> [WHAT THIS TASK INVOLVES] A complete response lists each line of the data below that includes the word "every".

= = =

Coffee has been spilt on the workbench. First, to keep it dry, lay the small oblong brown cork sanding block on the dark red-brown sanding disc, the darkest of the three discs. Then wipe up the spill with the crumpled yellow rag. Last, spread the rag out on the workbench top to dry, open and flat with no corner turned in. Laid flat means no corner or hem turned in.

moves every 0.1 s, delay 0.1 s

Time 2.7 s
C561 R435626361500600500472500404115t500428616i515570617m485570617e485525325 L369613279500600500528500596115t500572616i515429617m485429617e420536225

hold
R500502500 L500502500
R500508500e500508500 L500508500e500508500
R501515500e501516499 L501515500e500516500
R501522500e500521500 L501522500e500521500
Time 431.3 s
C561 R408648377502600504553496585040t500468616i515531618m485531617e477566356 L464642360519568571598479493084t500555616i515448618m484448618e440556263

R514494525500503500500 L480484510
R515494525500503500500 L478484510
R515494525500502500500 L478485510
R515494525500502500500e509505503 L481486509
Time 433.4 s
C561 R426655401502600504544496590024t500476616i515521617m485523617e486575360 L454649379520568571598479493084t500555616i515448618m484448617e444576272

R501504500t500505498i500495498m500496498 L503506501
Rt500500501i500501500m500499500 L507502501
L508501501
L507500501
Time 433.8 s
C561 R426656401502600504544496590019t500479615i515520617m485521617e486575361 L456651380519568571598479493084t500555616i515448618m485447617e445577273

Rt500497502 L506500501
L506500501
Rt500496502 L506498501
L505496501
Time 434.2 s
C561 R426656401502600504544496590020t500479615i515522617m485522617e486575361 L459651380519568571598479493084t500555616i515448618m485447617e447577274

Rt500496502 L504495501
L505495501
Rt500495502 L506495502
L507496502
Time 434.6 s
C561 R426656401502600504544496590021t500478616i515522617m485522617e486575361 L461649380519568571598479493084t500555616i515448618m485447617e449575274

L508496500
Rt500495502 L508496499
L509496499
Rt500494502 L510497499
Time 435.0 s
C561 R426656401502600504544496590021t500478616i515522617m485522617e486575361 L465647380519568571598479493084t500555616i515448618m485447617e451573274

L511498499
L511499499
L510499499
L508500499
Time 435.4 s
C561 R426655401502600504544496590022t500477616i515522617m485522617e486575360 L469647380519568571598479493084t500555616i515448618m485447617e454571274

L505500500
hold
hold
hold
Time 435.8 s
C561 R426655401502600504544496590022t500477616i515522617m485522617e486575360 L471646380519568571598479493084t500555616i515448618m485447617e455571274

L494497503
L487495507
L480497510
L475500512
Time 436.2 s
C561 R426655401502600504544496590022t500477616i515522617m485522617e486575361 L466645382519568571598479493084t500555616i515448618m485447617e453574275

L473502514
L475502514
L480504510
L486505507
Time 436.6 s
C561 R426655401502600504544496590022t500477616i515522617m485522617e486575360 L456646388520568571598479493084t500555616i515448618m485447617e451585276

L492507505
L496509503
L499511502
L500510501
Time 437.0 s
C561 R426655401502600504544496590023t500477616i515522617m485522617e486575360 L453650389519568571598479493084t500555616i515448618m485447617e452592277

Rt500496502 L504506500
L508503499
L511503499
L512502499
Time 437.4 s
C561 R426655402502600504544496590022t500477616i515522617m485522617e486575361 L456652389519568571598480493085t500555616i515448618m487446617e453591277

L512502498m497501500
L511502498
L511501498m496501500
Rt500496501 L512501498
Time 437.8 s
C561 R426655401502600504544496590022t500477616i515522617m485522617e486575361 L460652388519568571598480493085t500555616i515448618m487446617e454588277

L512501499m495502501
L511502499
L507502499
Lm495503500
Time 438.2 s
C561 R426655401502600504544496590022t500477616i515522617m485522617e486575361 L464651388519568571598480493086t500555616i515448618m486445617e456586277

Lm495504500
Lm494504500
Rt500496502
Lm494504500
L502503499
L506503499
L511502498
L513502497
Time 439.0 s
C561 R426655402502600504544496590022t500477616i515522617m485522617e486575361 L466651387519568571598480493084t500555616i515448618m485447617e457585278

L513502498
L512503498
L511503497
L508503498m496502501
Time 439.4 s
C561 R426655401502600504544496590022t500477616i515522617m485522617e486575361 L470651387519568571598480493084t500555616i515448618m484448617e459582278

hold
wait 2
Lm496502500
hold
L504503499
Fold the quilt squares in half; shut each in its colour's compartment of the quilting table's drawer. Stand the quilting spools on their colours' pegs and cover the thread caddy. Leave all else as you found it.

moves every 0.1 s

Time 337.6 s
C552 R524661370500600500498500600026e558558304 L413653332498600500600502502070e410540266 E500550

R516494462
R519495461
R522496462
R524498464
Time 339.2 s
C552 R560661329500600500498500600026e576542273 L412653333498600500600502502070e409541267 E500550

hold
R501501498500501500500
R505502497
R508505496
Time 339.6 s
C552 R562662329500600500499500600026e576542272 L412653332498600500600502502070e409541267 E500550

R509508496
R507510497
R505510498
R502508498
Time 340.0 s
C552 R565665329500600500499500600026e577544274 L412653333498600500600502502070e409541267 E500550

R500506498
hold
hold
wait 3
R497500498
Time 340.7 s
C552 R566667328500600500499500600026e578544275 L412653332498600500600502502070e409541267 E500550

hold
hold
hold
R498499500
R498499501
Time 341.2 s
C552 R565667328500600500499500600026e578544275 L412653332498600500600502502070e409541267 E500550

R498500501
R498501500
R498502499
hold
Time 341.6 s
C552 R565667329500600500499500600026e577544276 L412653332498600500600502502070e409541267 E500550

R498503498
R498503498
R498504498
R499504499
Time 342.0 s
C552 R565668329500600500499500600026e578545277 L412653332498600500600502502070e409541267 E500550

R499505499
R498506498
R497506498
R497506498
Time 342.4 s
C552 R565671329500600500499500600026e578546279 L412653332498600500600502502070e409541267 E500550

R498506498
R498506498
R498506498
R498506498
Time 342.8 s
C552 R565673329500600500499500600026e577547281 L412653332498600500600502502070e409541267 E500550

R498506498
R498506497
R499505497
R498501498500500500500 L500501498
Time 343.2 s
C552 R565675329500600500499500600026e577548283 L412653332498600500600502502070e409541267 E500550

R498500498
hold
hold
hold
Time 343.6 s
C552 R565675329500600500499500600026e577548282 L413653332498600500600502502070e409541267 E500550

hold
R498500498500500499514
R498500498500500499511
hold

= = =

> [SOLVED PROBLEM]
moves every 0.1 s, delay 0.1 s
moves every 0.1 s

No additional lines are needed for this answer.